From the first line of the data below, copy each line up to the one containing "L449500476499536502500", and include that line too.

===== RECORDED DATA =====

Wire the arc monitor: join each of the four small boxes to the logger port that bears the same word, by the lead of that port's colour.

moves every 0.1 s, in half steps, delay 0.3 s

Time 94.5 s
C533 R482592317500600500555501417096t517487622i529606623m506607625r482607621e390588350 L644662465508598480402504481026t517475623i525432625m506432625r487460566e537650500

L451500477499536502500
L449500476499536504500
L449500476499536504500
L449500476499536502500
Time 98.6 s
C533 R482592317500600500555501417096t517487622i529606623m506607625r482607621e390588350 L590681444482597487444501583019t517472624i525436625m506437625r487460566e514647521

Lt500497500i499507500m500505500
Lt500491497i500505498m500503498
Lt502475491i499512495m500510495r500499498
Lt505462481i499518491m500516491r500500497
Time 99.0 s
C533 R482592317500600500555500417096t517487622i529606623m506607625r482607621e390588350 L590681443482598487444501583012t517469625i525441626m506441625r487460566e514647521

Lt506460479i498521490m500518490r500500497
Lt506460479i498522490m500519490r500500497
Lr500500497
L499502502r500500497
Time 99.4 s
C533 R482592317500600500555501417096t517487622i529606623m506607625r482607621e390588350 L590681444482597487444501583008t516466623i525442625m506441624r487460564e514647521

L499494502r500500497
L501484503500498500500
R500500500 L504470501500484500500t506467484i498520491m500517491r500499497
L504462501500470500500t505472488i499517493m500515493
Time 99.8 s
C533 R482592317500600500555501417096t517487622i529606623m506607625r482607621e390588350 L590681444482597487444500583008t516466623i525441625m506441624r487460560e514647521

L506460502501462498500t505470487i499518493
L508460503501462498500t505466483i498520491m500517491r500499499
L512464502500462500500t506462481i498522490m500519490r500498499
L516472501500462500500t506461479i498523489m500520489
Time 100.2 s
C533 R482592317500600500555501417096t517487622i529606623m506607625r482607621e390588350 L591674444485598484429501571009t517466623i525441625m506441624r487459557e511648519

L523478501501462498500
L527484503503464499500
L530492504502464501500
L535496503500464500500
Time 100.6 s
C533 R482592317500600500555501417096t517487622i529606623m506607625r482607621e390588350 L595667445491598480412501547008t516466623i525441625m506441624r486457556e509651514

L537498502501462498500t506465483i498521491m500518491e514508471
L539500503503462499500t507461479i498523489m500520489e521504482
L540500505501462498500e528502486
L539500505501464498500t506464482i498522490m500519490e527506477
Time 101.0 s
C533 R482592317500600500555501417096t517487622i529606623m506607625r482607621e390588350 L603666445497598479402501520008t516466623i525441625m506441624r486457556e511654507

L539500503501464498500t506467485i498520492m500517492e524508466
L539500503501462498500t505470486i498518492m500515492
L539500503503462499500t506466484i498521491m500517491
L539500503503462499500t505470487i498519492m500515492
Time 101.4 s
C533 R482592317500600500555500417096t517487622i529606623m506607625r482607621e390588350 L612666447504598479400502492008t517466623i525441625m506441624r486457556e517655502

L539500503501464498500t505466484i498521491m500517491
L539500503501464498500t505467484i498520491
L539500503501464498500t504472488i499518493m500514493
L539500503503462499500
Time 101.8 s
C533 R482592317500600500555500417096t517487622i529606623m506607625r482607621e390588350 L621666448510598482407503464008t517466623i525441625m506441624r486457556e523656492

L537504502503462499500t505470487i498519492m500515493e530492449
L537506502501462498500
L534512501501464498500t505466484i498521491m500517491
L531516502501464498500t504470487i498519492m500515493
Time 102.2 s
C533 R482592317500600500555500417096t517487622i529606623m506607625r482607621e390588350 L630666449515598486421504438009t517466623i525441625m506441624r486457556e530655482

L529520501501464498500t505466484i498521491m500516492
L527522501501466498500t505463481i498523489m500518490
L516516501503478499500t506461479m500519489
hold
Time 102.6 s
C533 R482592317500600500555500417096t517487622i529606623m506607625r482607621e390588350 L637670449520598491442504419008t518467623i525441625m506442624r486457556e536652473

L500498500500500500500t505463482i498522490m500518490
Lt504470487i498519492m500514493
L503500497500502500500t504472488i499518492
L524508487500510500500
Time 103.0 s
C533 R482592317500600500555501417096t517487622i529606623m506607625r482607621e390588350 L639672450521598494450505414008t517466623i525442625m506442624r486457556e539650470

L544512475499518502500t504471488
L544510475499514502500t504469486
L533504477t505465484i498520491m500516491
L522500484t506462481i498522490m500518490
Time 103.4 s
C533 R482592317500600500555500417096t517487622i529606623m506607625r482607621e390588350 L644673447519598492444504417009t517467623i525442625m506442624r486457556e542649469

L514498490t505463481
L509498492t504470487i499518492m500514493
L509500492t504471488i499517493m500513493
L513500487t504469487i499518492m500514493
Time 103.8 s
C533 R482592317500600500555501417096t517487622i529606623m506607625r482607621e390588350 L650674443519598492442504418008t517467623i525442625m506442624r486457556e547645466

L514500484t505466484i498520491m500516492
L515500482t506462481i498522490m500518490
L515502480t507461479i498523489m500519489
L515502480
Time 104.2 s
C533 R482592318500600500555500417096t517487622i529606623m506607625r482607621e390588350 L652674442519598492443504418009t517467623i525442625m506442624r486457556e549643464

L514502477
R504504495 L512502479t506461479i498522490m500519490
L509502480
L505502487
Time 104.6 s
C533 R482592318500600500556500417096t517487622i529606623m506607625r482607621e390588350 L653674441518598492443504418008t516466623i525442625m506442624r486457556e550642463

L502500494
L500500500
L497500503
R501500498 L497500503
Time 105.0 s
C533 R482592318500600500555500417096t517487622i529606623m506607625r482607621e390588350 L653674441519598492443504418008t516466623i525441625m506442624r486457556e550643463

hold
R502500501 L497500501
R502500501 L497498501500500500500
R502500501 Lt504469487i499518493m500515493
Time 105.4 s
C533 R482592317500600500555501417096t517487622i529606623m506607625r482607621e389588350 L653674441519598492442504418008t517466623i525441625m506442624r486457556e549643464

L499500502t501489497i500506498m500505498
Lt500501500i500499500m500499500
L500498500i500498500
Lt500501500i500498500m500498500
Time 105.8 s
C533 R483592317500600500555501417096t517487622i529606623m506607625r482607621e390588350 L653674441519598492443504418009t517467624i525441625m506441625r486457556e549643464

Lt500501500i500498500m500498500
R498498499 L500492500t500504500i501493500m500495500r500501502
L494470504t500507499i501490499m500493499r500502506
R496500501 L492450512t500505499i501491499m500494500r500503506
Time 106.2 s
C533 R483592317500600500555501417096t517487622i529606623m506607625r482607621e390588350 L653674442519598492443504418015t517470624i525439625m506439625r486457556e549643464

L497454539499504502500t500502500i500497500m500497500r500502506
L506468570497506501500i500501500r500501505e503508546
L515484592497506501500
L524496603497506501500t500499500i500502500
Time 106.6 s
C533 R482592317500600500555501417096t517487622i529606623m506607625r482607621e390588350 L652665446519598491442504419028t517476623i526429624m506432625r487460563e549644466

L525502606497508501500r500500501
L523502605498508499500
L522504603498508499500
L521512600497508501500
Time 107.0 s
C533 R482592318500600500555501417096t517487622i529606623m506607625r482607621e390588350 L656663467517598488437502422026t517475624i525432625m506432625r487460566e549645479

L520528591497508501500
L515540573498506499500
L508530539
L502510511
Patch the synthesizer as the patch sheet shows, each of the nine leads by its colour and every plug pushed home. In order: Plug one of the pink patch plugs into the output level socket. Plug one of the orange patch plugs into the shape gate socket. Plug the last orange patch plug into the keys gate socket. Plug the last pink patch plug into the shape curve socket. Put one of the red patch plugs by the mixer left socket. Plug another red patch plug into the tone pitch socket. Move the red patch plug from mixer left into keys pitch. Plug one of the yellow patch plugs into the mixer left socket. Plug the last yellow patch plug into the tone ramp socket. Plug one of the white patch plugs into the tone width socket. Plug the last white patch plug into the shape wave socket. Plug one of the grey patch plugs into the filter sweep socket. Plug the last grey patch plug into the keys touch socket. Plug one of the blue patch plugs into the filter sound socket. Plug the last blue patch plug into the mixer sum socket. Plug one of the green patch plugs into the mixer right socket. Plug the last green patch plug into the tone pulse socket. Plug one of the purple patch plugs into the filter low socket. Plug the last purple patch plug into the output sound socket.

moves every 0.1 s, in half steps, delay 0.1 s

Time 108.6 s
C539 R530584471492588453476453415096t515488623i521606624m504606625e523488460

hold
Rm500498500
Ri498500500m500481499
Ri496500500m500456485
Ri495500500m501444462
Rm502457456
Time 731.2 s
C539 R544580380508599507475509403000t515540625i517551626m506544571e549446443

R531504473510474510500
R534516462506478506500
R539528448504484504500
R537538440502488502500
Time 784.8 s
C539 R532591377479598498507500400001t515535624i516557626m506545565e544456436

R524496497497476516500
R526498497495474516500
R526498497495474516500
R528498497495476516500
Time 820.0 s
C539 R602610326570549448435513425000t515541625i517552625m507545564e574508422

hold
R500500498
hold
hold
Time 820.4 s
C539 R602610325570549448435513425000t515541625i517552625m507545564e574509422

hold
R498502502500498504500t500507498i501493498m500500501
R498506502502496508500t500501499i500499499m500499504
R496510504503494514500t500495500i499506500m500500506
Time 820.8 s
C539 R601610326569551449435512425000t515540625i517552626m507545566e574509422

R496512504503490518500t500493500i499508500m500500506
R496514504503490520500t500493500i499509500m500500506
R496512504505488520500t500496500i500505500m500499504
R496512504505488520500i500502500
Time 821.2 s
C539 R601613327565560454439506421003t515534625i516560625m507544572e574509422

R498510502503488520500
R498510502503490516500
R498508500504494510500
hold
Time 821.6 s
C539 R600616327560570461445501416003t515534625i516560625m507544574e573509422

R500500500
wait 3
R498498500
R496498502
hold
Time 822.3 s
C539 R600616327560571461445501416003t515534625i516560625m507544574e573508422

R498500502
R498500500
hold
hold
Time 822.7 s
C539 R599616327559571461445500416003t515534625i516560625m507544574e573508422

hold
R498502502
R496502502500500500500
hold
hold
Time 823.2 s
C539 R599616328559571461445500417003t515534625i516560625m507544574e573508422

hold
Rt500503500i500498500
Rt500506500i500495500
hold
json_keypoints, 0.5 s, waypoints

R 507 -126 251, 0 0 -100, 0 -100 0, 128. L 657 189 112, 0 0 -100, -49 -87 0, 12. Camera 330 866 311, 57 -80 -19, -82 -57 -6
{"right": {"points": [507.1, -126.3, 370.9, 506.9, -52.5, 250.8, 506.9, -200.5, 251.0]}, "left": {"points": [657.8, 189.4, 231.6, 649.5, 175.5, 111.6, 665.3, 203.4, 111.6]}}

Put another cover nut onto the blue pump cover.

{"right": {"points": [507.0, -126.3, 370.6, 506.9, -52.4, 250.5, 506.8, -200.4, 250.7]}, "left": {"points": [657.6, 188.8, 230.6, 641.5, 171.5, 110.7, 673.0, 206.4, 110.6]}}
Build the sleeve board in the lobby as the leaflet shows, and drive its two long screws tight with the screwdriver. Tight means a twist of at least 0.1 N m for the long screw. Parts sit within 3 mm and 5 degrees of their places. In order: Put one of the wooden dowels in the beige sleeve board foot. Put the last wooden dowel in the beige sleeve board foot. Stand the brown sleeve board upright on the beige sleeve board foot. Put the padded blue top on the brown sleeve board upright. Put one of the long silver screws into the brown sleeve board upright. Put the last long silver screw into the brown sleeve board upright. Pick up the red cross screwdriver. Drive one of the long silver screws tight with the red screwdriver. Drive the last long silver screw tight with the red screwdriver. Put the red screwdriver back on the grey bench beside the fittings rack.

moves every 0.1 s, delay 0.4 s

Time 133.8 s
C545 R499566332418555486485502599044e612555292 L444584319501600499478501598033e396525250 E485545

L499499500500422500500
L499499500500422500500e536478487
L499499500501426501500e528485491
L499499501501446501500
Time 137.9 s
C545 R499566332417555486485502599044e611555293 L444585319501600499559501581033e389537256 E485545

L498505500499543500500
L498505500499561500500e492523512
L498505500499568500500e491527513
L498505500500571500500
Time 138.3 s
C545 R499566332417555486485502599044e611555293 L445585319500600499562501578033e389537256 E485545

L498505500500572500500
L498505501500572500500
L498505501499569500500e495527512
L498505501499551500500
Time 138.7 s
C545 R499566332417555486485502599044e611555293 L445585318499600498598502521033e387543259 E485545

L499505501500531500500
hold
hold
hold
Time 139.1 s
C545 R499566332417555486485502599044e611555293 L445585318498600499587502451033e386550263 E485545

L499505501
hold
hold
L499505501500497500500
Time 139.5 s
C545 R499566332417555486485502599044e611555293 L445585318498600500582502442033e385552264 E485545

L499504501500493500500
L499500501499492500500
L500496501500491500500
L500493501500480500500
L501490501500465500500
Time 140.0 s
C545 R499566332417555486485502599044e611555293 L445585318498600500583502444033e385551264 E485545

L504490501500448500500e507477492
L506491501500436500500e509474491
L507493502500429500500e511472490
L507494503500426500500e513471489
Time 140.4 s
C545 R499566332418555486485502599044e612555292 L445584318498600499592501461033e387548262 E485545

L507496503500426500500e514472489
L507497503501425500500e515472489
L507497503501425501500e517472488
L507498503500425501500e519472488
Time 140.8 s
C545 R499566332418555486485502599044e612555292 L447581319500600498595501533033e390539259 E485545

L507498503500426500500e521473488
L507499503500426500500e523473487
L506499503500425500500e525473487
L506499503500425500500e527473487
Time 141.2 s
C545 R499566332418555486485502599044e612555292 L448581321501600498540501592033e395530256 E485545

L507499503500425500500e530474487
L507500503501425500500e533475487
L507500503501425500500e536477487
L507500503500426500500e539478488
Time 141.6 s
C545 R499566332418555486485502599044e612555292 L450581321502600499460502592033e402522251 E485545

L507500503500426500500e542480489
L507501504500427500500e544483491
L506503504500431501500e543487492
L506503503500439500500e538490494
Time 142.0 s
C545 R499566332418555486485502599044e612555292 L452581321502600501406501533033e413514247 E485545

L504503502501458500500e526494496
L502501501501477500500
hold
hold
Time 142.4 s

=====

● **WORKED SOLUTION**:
Wire the arc monitor: join each of the four small boxes to the logger port that bears the same word, by the lead of that port's colour.

moves every 0.1 s, in half steps, delay 0.3 s

Time 94.5 s
C533 R482592317500600500555501417096t517487622i529606623m506607625r482607621e390588350 L644662465508598480402504481026t517475623i525432625m506432625r487460566e537650500

L451500477499536502500
L449500476499536504500
L449500476499536504500
L449500476499536502500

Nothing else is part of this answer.